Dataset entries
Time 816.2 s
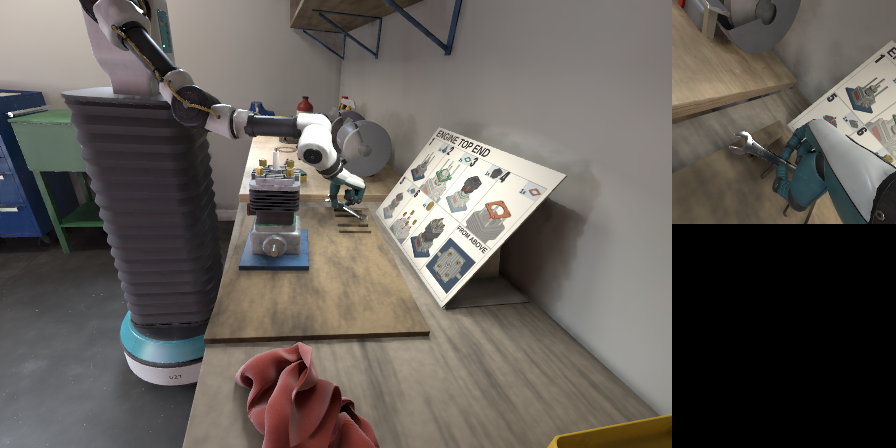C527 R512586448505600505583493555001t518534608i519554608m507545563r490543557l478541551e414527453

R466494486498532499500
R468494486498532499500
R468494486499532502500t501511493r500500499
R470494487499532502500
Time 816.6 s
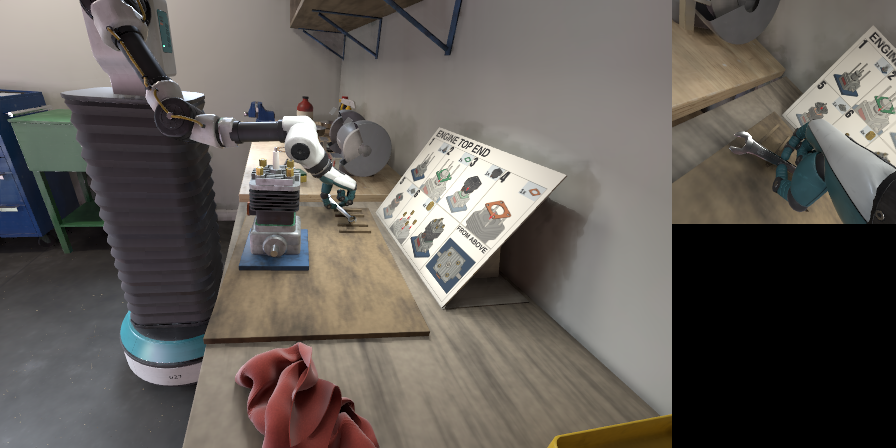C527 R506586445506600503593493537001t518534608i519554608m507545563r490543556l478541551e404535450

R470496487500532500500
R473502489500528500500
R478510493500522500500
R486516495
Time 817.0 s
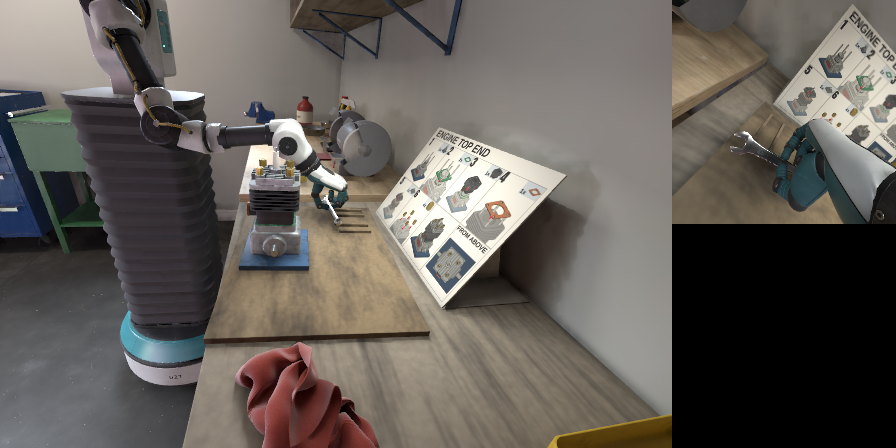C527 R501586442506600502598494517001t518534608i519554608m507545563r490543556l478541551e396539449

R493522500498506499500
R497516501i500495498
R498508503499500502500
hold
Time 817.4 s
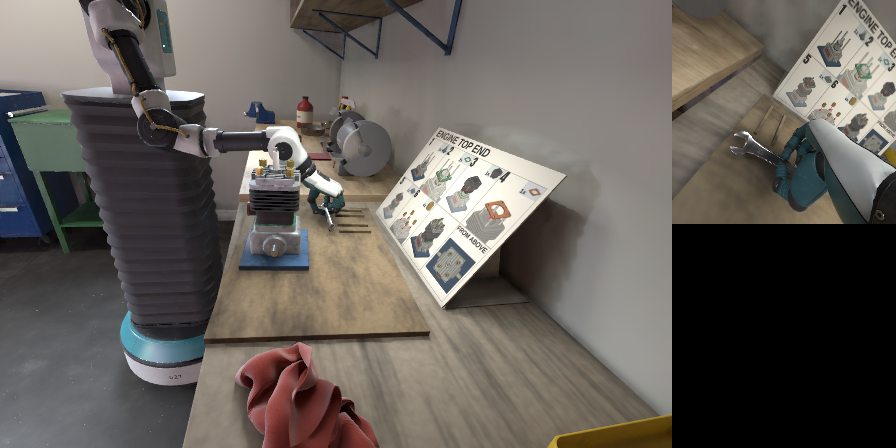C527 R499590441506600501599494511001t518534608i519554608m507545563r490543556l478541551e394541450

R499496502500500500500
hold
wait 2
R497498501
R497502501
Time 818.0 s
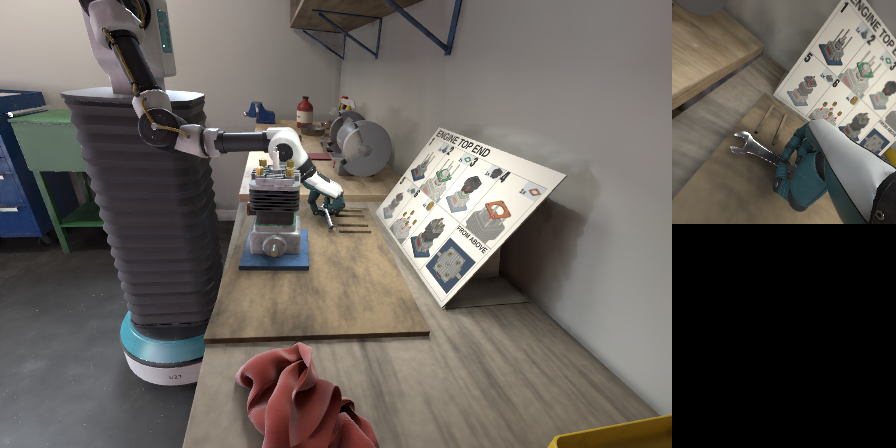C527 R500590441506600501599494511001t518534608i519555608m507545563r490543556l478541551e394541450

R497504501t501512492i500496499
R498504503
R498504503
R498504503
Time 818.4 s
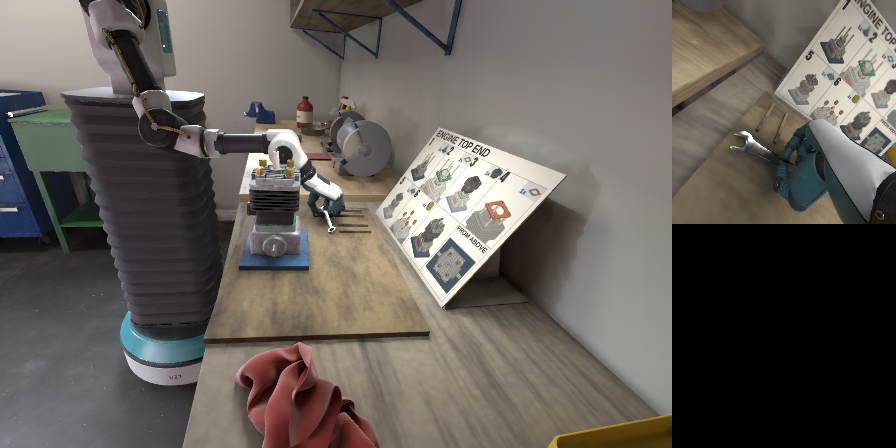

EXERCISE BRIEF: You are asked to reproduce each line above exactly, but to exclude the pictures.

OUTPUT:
Time 816.2 s
C527 R512586448505600505583493555001t518534608i519554608m507545563r490543557l478541551e414527453

R466494486498532499500
R468494486498532499500
R468494486499532502500t501511493r500500499
R470494487499532502500
Time 816.6 s
C527 R506586445506600503593493537001t518534608i519554608m507545563r490543556l478541551e404535450

R470496487500532500500
R473502489500528500500
R478510493500522500500
R486516495
Time 817.0 s
C527 R501586442506600502598494517001t518534608i519554608m507545563r490543556l478541551e396539449

R493522500498506499500
R497516501i500495498
R498508503499500502500
hold
Time 817.4 s
C527 R499590441506600501599494511001t518534608i519554608m507545563r490543556l478541551e394541450

R499496502500500500500
hold
wait 2
R497498501
R497502501
Time 818.0 s
C527 R500590441506600501599494511001t518534608i519555608m507545563r490543556l478541551e394541450

R497504501t501512492i500496499
R498504503
R498504503
R498504503
Time 818.4 s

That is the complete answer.